DMac ==> quite right this: “high order scientific hubris.”…I call it “computational hubris”.

Sparta Nova 4
Reply to  DMacKenzie
May 7, 2024 9:45 am

Or pseudo-scientific political hubris. Something in there fits anyway.

Rud Istvan
May 7, 2024 9:08 am

I do not think this article is reliable. Even if the stated facts are true, the implied conclusions aren’t. I spent some time researching before posting, so will explain.

The Eemian highstand is estimated to have occurred about 124kya. It is estimated to have been about 6-7 meters higher than present sea level. NOT 20+ meters. Not 90kya.

Morocco sits at the overthrust boundary of the African and Eurasian plates, so highly geologically unstable. The big killer earthquake of Sept. 2023 (Richter 6.8) produced a land upthrust of 15 cm. The previous big earthquake was in 1960, so about 60 years ago. (I ignore the more frequent lesser Moroccan earthquakes.) 90000 year ago beach footprints 20+ meters above present sea level just means about [(90000/60)*.15 meter upthrust] 22.5 meters of overthrust vertical land rise over that period on average.

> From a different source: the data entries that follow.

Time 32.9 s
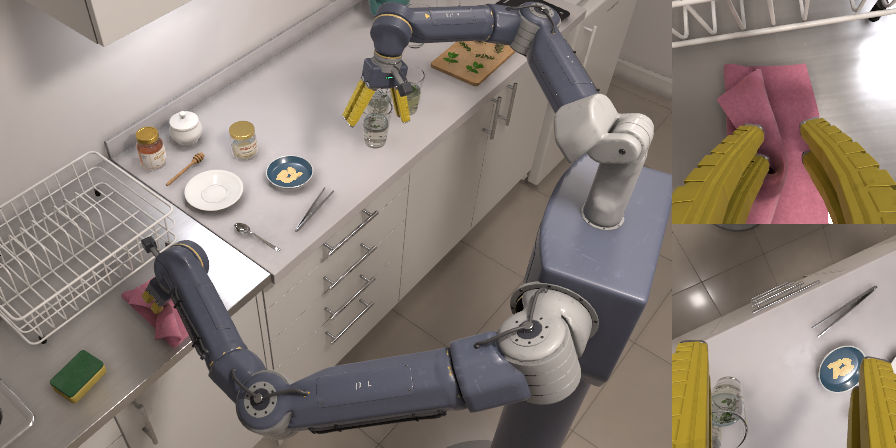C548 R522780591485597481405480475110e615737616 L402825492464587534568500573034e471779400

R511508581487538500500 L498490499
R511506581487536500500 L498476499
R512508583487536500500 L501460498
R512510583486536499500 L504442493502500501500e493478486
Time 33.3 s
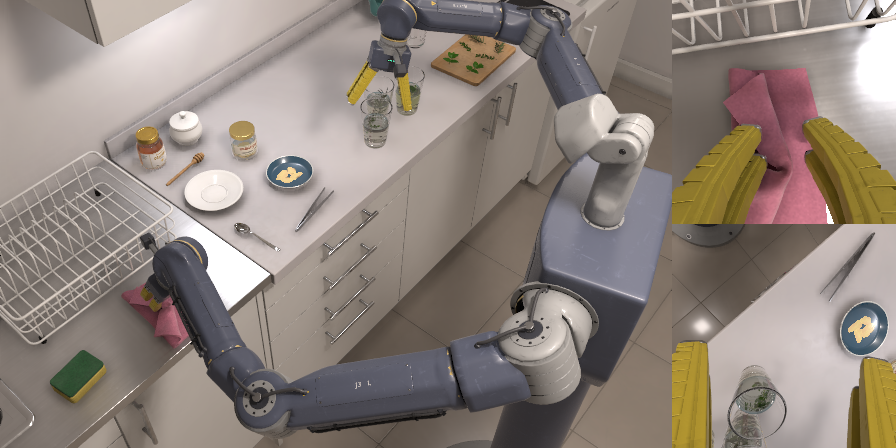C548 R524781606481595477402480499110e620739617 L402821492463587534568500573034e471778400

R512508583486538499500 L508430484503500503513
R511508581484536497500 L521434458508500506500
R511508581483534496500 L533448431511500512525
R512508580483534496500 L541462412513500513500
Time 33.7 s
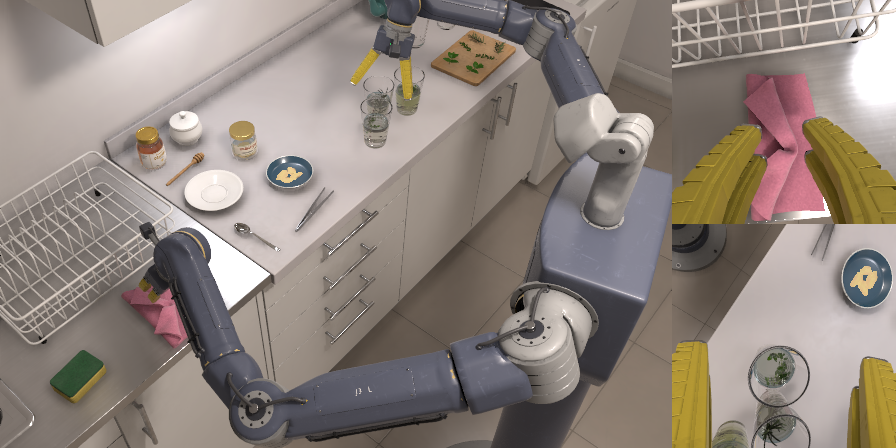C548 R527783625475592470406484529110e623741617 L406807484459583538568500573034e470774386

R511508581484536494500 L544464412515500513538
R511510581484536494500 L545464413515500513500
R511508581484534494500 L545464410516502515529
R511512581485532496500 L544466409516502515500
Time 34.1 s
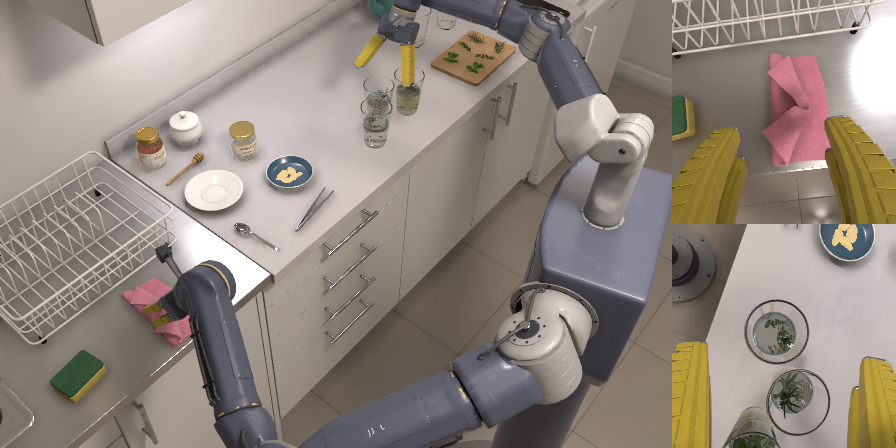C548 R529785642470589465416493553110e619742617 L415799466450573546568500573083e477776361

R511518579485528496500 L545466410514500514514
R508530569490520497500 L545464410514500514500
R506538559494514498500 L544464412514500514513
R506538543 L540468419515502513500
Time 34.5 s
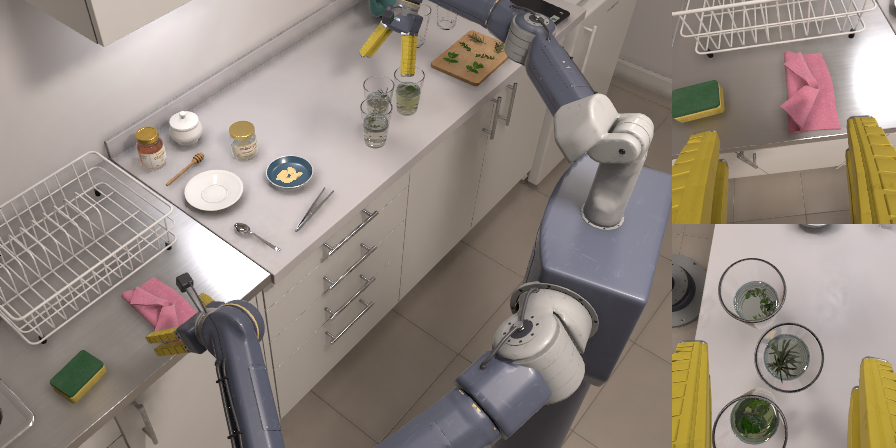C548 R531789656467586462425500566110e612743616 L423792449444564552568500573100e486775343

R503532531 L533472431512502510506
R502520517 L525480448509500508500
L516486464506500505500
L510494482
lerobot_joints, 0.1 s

Plate tectonics, not climate change, explains the finding. Tricky NoTricksZone.

Ed Zuiderwijk
Reply to  Rud Istvan
May 7, 2024 2:38 pm

The 1960 quake laid waste to a place called Agadir. It put Morocco on the map for the Dutch because of the ‘guest workers’, Moroccans who had come to a Europe with pressing labour shortages and had their origins in the affected area.

May 7, 2024 11:42 am

So … footprints.
Does that mean Man caused the sea level rise or reversed it?

sturmudgeon
Reply to  Gunga Din
May 7, 2024 7:01 pm

Each step pressured the earth down, and each sucking withdrawn step drew it up…

May 7, 2024 12:55 pm

“A line in the sand” doesn’t seem to mean all that was once thought.

sturmudgeon
Reply to  AndyHce
May 7, 2024 7:02 pm

Hasn’t meant much since o’bummer said it.

JiminNEF
May 7, 2024 8:20 pm

I’ve read that 4 to 5k ya, natives could stand on land 80 miles further east than the current coast of Georgia. As one approaches the “ledge” off the current coast of GA, the water is 100 – 200 feet deep. So earth has been warming for thousands of years since ice sheets in NH began to melt. Climate changes. Deal with it.